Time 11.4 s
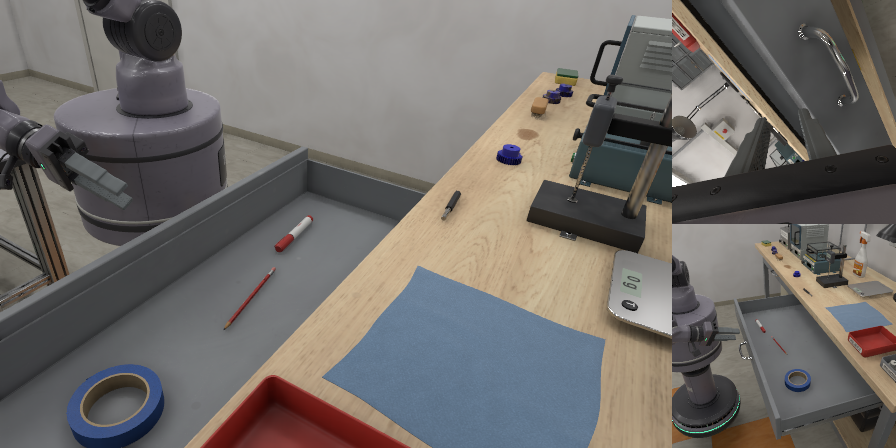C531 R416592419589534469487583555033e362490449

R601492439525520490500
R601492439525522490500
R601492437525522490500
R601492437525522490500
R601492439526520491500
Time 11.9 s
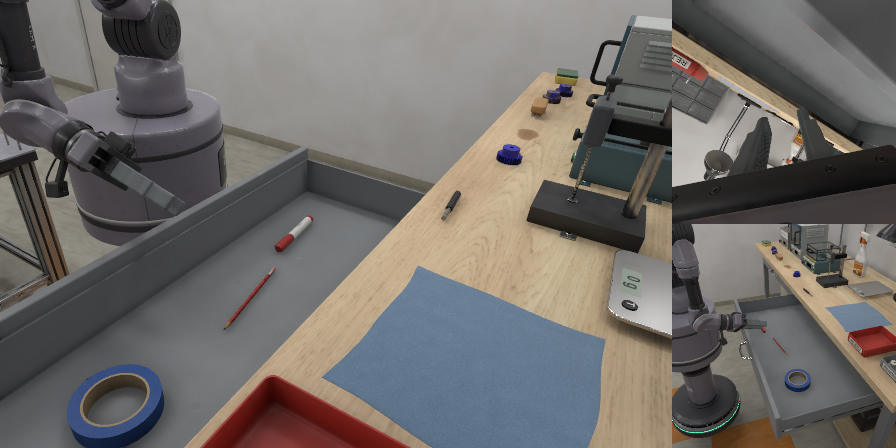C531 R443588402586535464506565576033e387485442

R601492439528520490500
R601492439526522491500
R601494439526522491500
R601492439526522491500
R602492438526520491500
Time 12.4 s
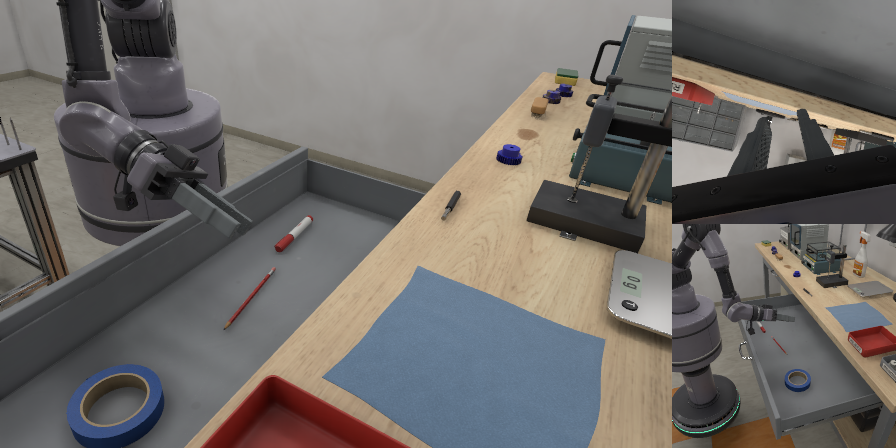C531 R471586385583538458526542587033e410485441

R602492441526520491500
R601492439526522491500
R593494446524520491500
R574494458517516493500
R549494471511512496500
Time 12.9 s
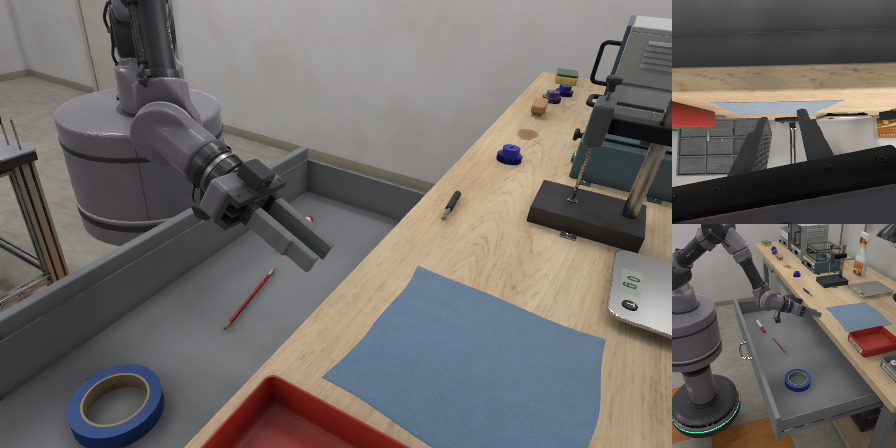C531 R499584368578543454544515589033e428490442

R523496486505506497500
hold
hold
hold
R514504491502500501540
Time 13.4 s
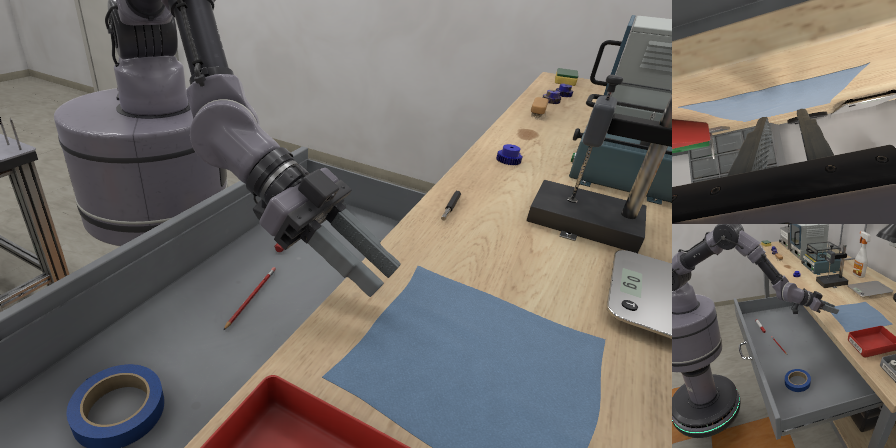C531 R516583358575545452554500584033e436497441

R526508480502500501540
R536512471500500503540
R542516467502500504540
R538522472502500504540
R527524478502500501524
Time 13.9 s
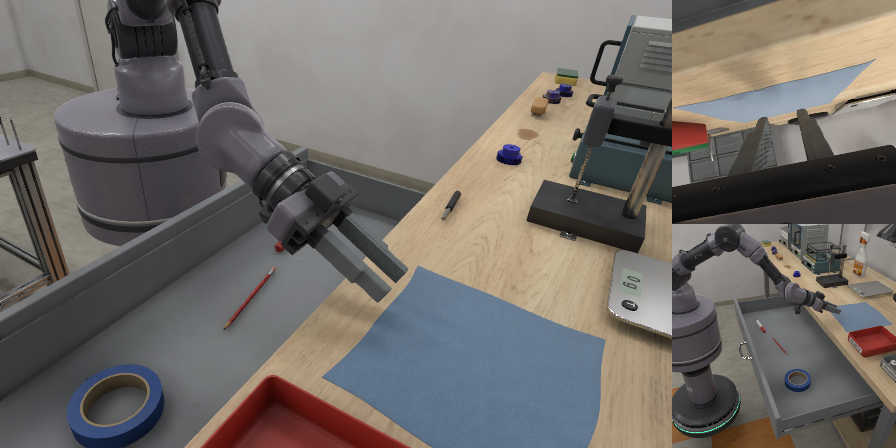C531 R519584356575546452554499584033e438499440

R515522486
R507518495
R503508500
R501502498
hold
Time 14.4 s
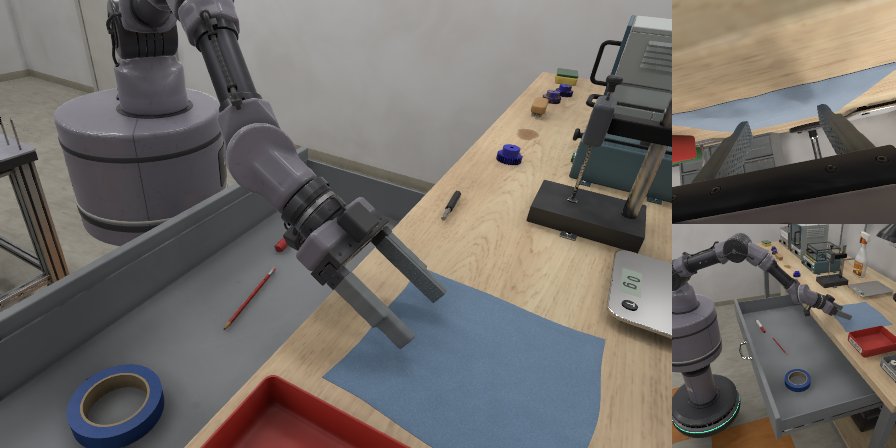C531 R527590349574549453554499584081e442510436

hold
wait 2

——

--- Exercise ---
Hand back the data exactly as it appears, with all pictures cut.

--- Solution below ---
Time 11.4 s
C531 R416592419589534469487583555033e362490449

R601492439525520490500
R601492439525522490500
R601492437525522490500
R601492437525522490500
R601492439526520491500
Time 11.9 s
C531 R443588402586535464506565576033e387485442

R601492439528520490500
R601492439526522491500
R601494439526522491500
R601492439526522491500
R602492438526520491500
Time 12.4 s
C531 R471586385583538458526542587033e410485441

R602492441526520491500
R601492439526522491500
R593494446524520491500
R574494458517516493500
R549494471511512496500
Time 12.9 s
C531 R499584368578543454544515589033e428490442

R523496486505506497500
hold
hold
hold
R514504491502500501540
Time 13.4 s
C531 R516583358575545452554500584033e436497441

R526508480502500501540
R536512471500500503540
R542516467502500504540
R538522472502500504540
R527524478502500501524
Time 13.9 s
C531 R519584356575546452554499584033e438499440

R515522486
R507518495
R503508500
R501502498
hold
Time 14.4 s
C531 R527590349574549453554499584081e442510436

hold
wait 2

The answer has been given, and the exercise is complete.